Prendre en compte le vieillissement de la population
Le nombre de citoyens âgés de plus de 60 ans est en constante augmentation. Ils représentaient 11% de la population mondiale en 2006, ils seront 22% en 2050 – presque un habitant sur quatre. « Pour la première fois dans l’histoire, les personnes âgées seront plus nombreuses que les enfants (0-14 ans). Les pays en développement vieillissent beaucoup plus vite que les pays développés : dans cinq décennies, un peu plus de 80% des personnes âgées vivront dans les pays en développement, contre 60% en 2005 ». [1] Si aujourd’hui, en Belgique, une personne sur cinq est retraitée, en 2030, cette proportion passera à une personne sur trois, souligne Anne Jaumotte, sociologue.[2] Il est dès lors capital de mieux valoriser le potentiel que représentent les personnes âgées pour l’humanité.

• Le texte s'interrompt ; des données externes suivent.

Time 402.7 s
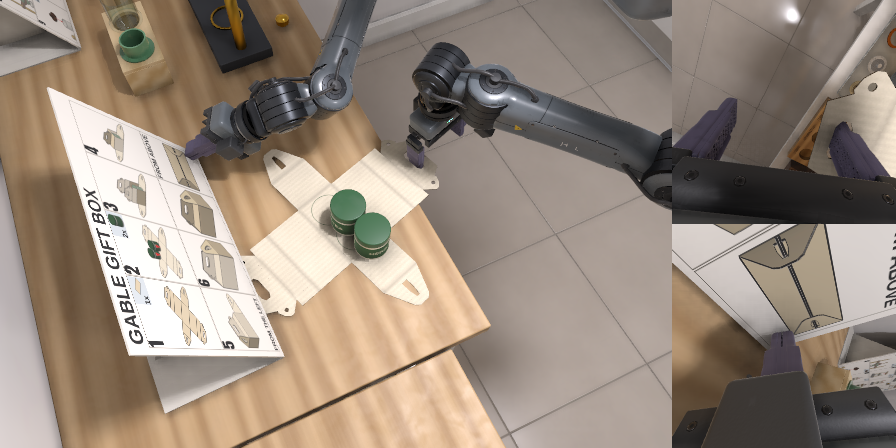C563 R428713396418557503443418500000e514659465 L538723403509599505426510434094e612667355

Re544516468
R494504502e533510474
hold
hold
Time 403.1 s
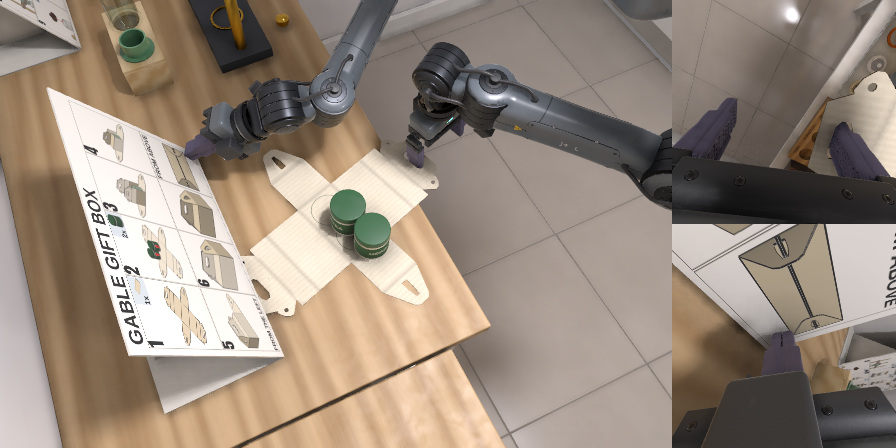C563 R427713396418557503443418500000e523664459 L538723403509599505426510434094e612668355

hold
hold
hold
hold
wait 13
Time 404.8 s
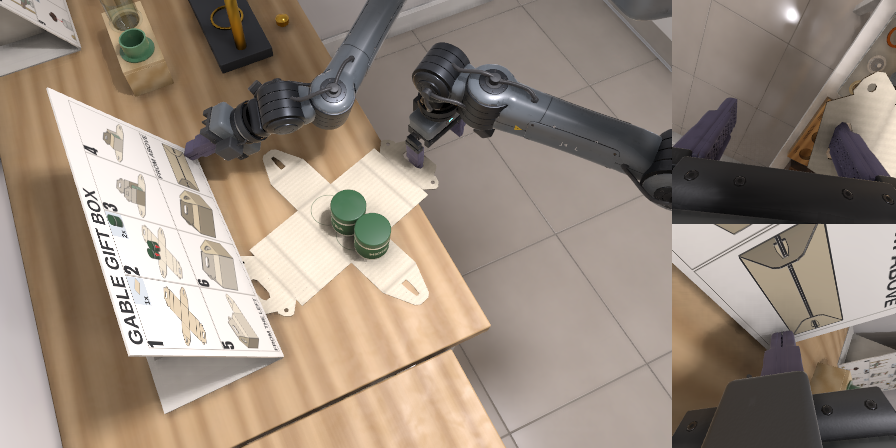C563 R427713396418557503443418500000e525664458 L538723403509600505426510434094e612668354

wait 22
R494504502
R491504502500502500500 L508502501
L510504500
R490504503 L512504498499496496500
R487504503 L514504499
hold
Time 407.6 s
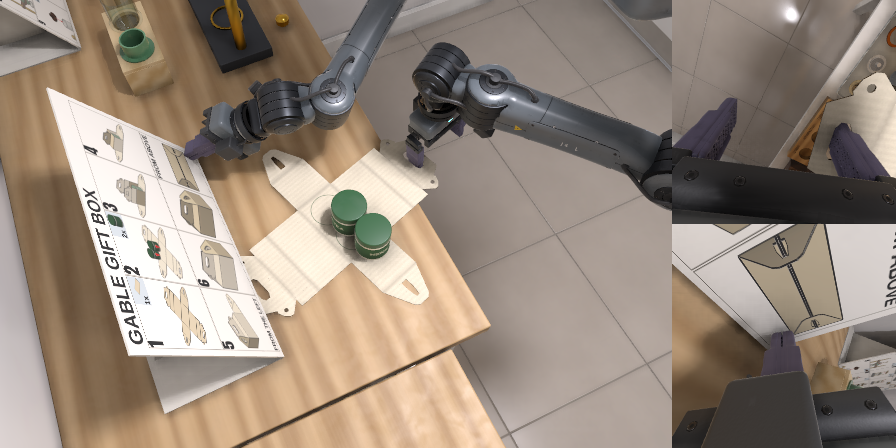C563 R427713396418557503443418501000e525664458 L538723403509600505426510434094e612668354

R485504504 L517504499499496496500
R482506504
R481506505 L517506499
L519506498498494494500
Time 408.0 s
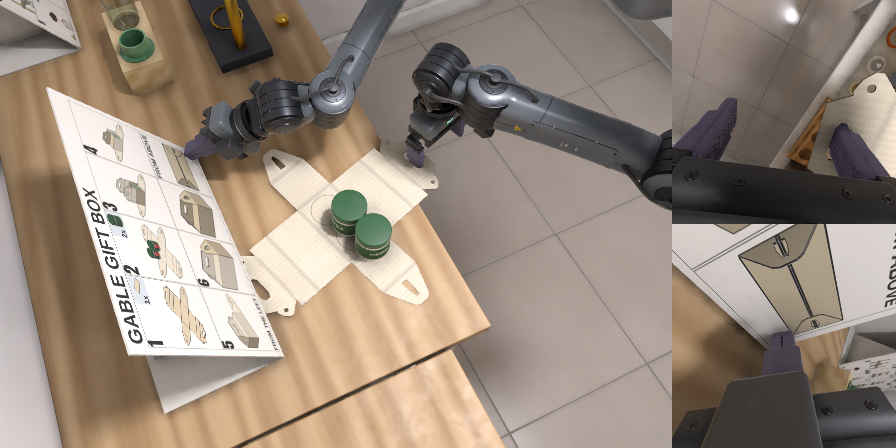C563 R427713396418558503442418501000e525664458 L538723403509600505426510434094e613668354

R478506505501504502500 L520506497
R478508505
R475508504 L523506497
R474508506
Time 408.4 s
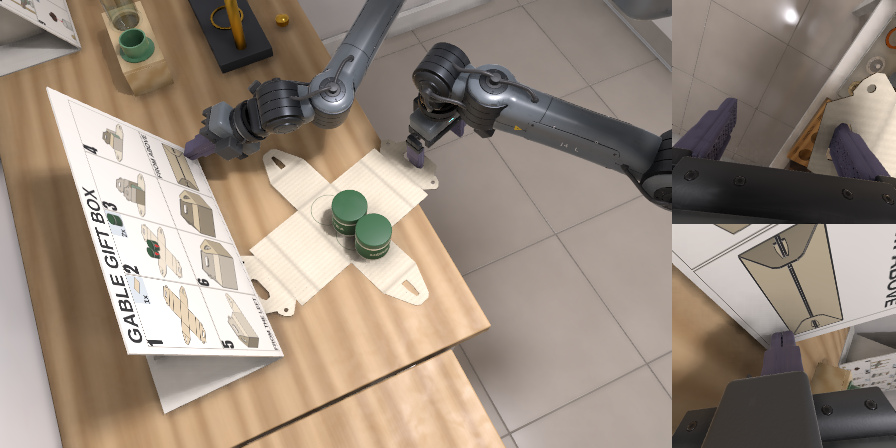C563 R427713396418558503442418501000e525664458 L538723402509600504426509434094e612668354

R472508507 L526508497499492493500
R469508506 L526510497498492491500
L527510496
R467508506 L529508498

Qu’est-ce qu’une ville amie des aînés ?
« Une ville-amie des aînés encourage le vieillissement actif en optimisant la santé, la participation et la sécurité des citoyens âgés pour améliorer leur qualité de vie, expliquent les auteurs du Guide. Concrètement, une ville-amie des aînés adapte ses structures et services afin que les personnes âgées aux capacités et aux besoins divers puissent y accéder et y avoir leur place. »

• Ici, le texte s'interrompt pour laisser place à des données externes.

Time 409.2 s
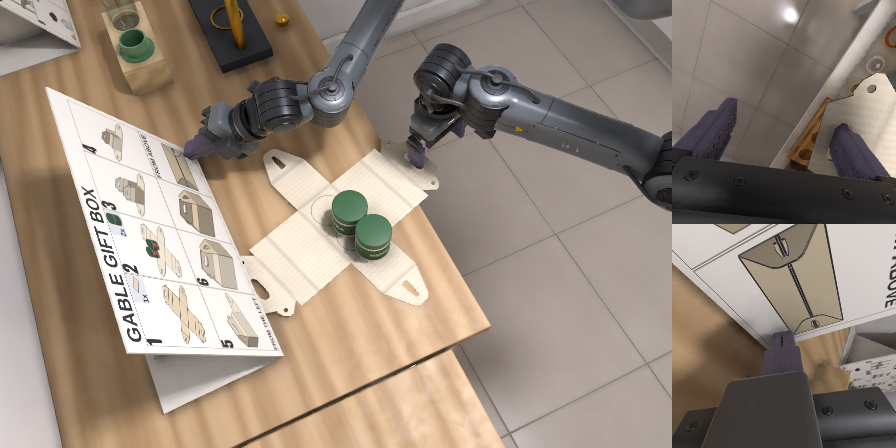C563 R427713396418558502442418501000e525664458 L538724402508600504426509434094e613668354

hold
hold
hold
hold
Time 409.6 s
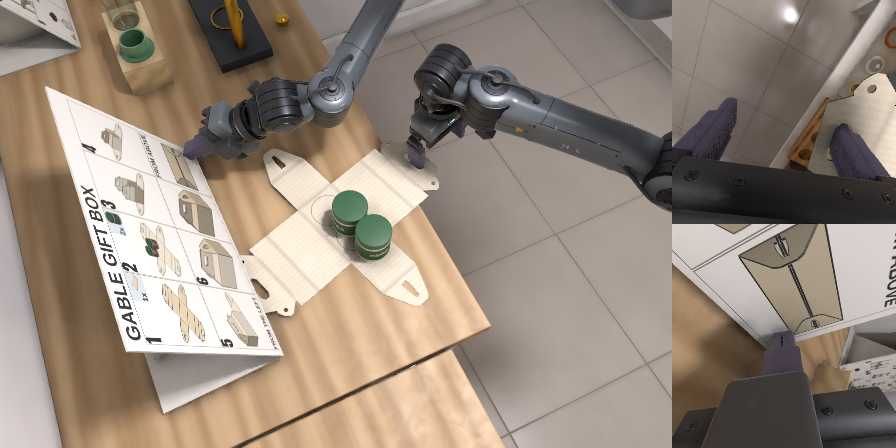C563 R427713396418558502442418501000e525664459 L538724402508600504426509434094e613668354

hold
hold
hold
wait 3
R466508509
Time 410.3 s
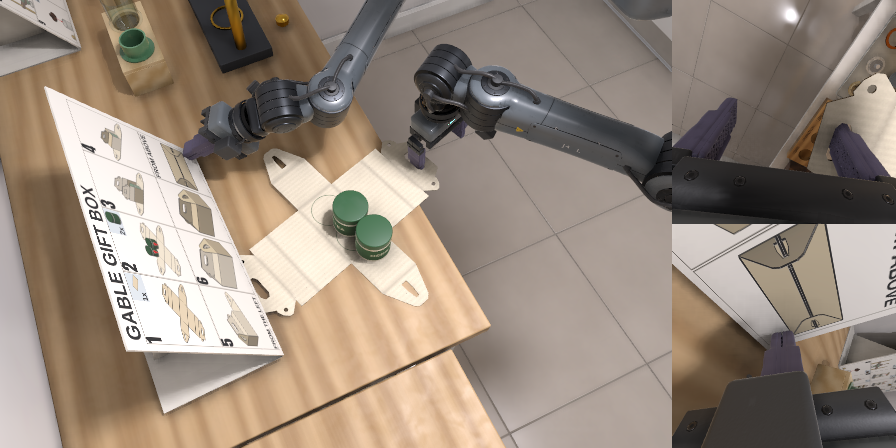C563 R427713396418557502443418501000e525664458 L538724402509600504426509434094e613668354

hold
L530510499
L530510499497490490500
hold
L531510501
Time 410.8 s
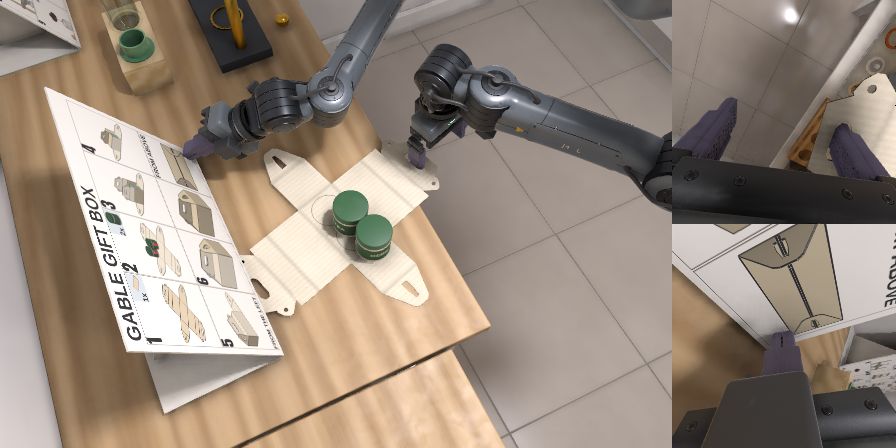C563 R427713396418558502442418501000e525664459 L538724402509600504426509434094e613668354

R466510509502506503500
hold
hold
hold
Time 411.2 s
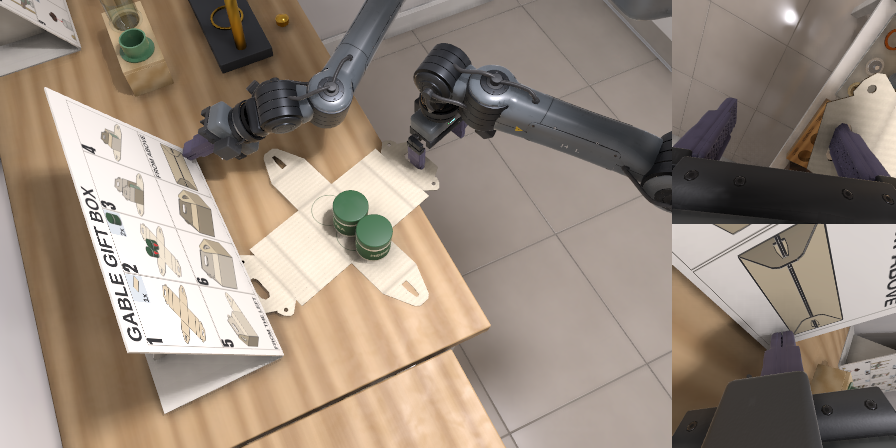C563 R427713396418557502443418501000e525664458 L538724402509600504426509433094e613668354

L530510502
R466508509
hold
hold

L’objectif du Guide est d’aider les villes à diagnostiquer comment elles pourraient devenir plus accueillantes pour les aînés. Les auteurs ont travaillé autour de 8 thématiques (voir graphique en fleur, ci-contre) et pour chacune d’entre elles, ils présentent un large éventail d’initiatives déjà appliquées dans certaines villes. De quoi donner des idées aux élus et citoyens d’autres villes désireux de transformer à leur tour leur cité en “ ville-amie des aînés ”.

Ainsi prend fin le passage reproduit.